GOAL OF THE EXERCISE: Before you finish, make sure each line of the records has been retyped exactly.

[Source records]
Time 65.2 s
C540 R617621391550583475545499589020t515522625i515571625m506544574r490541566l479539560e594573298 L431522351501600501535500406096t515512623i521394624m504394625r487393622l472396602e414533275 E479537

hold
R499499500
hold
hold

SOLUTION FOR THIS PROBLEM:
Time 65.2 s
C540 R617621391550583475545499589020t515522625i515571625m506544574r490541566l479539560e594573298 L431522351501600501535500406096t515512623i521394624m504394625r487393622l472396602e414533275 E479537

hold
R499499500
hold
hold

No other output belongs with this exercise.